The resulting synthesis opened a path for a number of subsequent analyses, which led, in turn, to new evaluations of requirements for climate policies.

  Would you summarize the significance of your paper in layman's terms?

CO2 emissions are rising, faster than most estimates from a few years ago. Every region is contributing to this. Relative emissions growth in developing regions is faster than in developed (rich) regions, but both energy use and CO2 emissions per person in developing regions are much less than in developed regions.

There are close relationships between wealth, energy use, and CO2 emissions, which are showing no signs of changing, also changes in these relationships (particularly the amount of CO2 emitted per dollar of wealth generated) are essential if global wealth generation is to continue while emissions are reduced to reduce the risks of adverse impacts from climate change.

  How did you become involved in this research and were any particular problems encountered along the way?

I started my scientific career as a biophysical scientist, working on fluid mechanics in atmospheric boundary layers and on the exchanges of carbon, energy, water, and other entities between land surfaces and the atmosphere.

My work was first focused at small scales, such as vegetation canopies and small areas of land. Searching for interactions in the biophysical world, I have been drawn to study progressively larger environmental systems including the global carbon cycle and the interactions between the carbon, climate, and human societies.

The inclusion of humans is necessary to understand the way Earth's system works in the present "Anthropocene" epoch, in which human activities are significantly altering the cycles of carbon, energy, water, and other entities, with implications for climate and ecosystems everywhere. The research in this paper and related work with colleagues are steps in this evolution.

There have been challenges, before, during, and since the work reported in this paper.

First, the work is strongly transdisciplinary and requires a synthesis of insights from the natural sciences, economics, and the social sciences. Concepts and worldviews vary widely across this spectrum, as do narratives and languages. The task of understanding is therefore challenging.

Second, work on carbon-climate-human interactions is subject to high media interest and scrutiny.
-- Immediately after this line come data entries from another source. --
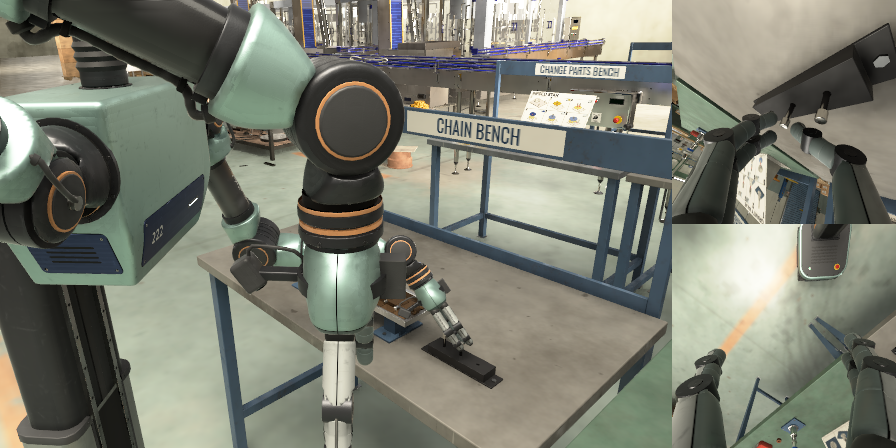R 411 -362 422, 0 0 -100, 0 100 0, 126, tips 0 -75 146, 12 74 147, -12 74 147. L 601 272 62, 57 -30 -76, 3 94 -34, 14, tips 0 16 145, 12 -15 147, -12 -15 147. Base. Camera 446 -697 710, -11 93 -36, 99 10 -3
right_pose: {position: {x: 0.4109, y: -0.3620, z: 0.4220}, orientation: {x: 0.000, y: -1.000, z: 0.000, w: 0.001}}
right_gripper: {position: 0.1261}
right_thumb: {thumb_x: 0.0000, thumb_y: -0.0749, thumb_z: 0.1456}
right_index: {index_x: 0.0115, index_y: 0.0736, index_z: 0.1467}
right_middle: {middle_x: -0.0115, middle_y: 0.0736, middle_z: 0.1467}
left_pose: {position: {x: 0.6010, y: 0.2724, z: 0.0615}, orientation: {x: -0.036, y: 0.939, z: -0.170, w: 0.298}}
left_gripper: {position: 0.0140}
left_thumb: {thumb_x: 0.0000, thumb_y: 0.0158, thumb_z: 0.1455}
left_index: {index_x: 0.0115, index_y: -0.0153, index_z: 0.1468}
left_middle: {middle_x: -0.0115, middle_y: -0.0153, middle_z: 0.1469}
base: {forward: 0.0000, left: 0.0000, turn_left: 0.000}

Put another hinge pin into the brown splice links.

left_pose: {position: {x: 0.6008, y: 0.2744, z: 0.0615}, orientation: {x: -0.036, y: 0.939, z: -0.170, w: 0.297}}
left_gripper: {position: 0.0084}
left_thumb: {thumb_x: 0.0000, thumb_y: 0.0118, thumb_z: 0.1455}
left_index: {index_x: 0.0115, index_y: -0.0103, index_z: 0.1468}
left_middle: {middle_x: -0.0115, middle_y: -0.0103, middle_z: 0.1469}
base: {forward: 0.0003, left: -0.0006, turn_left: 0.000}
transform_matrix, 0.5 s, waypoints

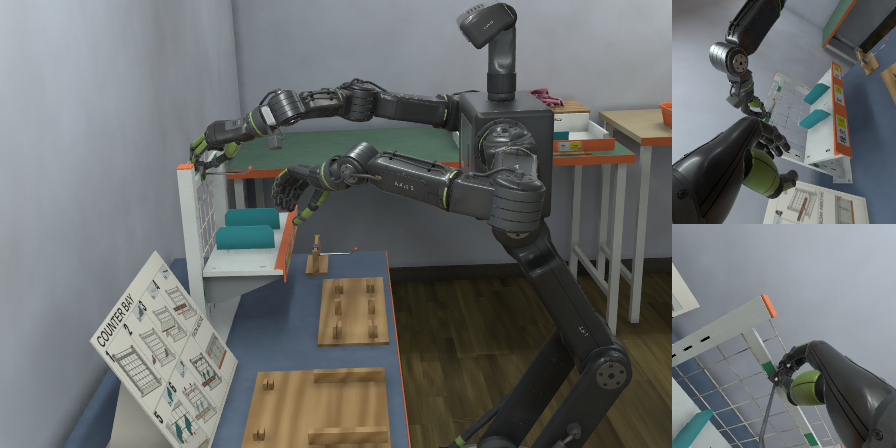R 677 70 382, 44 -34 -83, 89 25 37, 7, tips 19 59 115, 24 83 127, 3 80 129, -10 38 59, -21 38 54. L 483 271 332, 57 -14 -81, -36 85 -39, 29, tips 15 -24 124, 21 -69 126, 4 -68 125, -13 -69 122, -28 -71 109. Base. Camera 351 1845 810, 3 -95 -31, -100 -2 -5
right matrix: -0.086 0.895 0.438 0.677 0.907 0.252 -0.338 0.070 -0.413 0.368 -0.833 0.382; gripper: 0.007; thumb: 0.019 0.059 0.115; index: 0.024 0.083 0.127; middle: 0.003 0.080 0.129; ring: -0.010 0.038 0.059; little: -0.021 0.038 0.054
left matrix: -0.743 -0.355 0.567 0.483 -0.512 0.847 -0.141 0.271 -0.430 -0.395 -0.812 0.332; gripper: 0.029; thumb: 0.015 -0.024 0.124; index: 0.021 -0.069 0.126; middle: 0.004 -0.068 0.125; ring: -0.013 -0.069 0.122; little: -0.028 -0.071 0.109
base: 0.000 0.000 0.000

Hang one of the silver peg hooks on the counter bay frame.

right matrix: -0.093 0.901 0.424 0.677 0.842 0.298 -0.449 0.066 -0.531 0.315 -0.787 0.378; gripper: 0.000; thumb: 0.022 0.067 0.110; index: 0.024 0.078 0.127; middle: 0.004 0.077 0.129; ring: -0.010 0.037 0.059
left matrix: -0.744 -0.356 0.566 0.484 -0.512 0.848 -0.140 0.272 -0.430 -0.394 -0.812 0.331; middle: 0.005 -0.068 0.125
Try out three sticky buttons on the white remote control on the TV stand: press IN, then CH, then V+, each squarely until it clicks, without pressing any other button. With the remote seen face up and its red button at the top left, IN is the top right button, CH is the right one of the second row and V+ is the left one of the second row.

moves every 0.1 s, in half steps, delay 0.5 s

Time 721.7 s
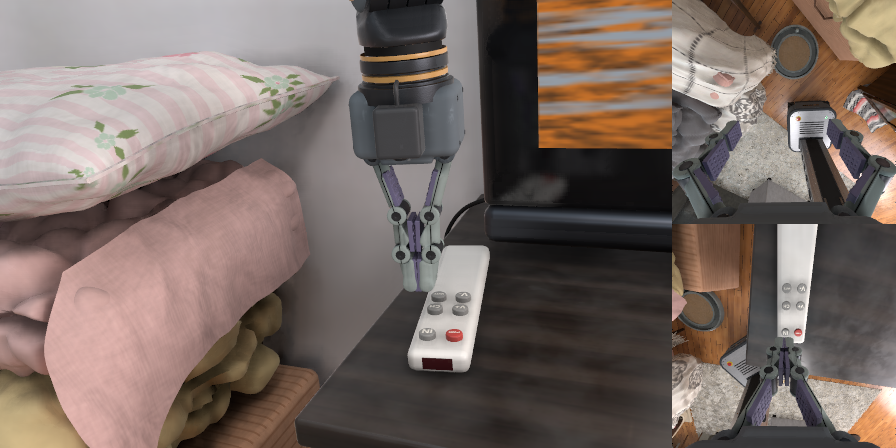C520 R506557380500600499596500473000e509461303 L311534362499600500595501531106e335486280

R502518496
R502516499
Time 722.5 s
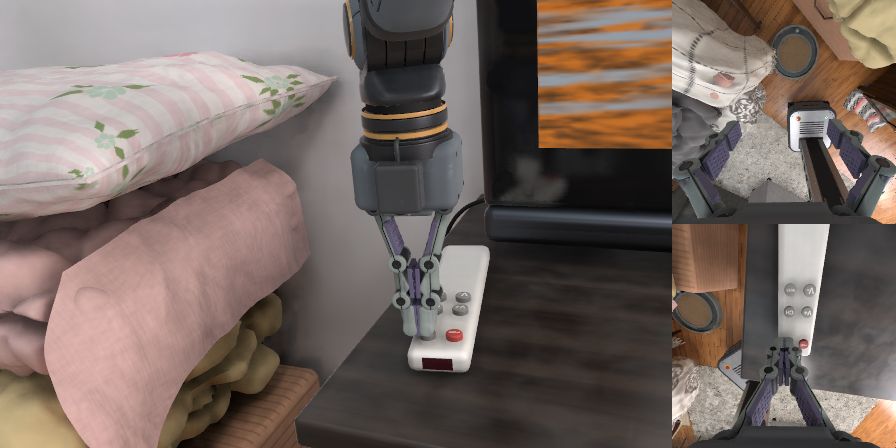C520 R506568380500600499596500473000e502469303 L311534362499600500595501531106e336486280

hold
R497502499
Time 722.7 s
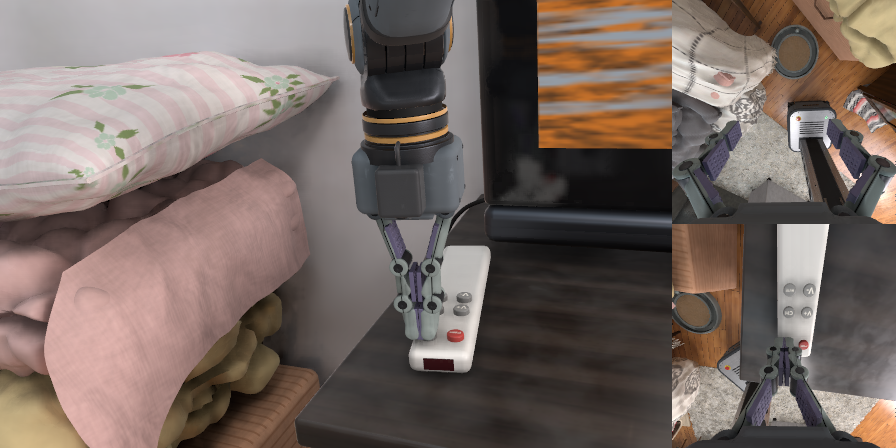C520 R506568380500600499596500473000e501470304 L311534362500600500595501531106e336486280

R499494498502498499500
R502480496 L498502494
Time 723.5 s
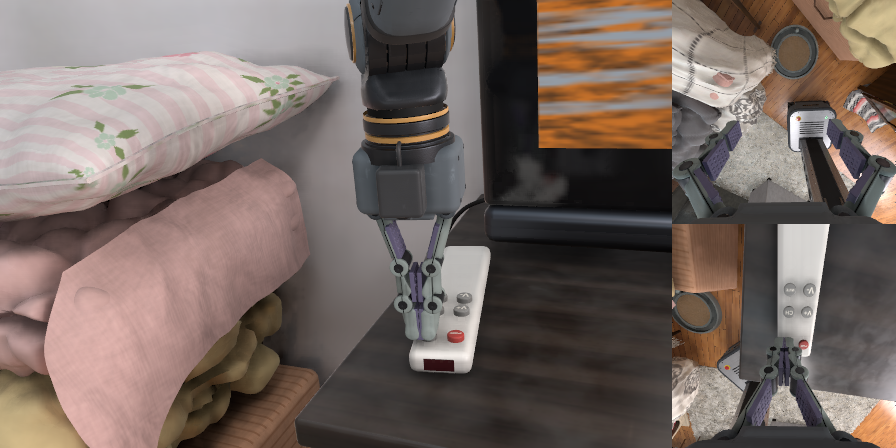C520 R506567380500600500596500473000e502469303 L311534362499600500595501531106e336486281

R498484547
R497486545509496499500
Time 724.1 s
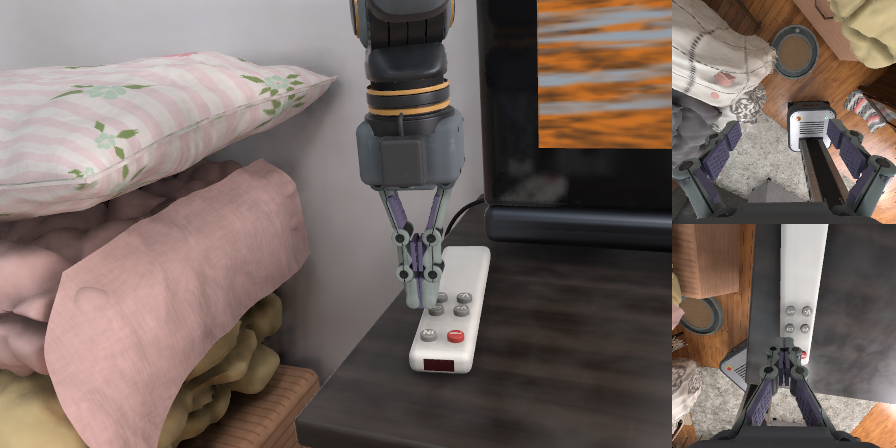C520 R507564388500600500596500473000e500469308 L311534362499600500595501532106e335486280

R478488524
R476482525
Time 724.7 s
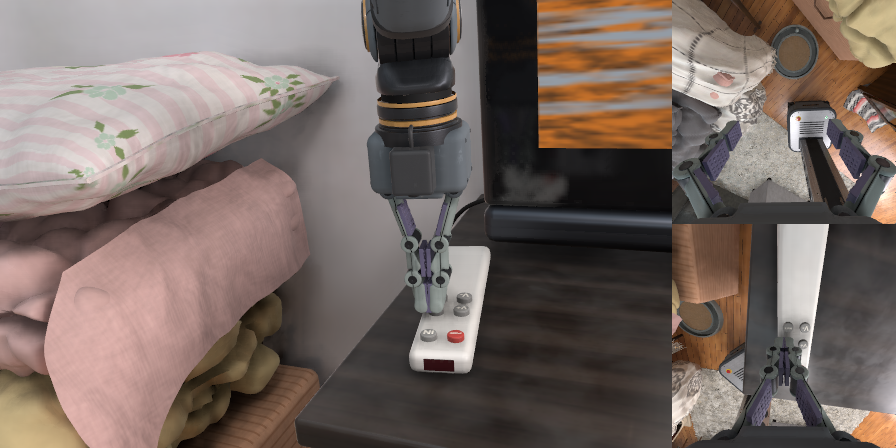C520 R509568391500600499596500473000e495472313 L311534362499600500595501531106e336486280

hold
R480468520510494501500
This is so because of direct policy implications, for example for emissions mitigation, and also for deeper reasons associated with the contrasting demands of economic growth and global environmental stewardship.

Third, the trends examined in this paper are changing rapidly and the picture needs regular updating, for example to assess the effects of the global financial crisis (Le Quere et al., 2009).

  Where do you see your research leading in the future?

Work on carbon-climate-human interactions, for which this paper forms one quantitative foundation, will merge with work in other disciplines which contribute to the study of what could be called the ecology of a finite planet.

This is the new ecology confronting humankind in the Anthropocene epoch where human activities are altering the dynamics of the Earth's system, and consequently where the natural world imposes limits on human activities through resource constraints and the finite biogeochemical capacity of the Earth.

A new and fundamental challenge for science (and society) in this century will be to understand the nature of these limits, and to identify and follow the pathways in which humanity can develop which are consistent with the finite nature of our planet.

  Do you foresee any social or political implications for your research?

There are profound implications, as indicated in all preceding sections.

Michael R Raupach, Ph.D.
Global Carbon Project
CSIRO Marine and Atmospheric Research
Canberra, Australia

References:

  • Canadell JG, et al., "Contributions to accelerating atmospheric CO2 growth from economic activity, carbon intensity, and efficiency of natural sinks," PNAS 104:18866-70, 2007.
  • Canadell JG, et al., "Anthropogenic CO2 emissions in Africa," Biogeosciences 6:468, 2009.
  • Kaya Y, Yokobori K, "Environment, Energy, and Economy: strategies for sustainability," United Nations University Press, New York, Paris, 331 pp, 1997.
  • Le Quere C, et al., "Trends in the sources and sinks of carbon dioxide," Nature Geoscience 2:doi:10.1038/NGEO689, 2009.
  • Raupach MR, et al., "Anthropogenic and biophysical contributions to increasing atmospheric CO2 growth rate and airborne fraction," Biogeosciences 5:1601-1613, 2008.

KEYWORDS: CARBON INTENSITY OF ECONOMY; CARBON INTENSITY OF ENERGY; EMISSIONS SCENARIOS; FOSSIL FUELS; KAYA IDENTITY; ATMOSPHERIC CO2; CARBON-DIOXIDE; ENERGY.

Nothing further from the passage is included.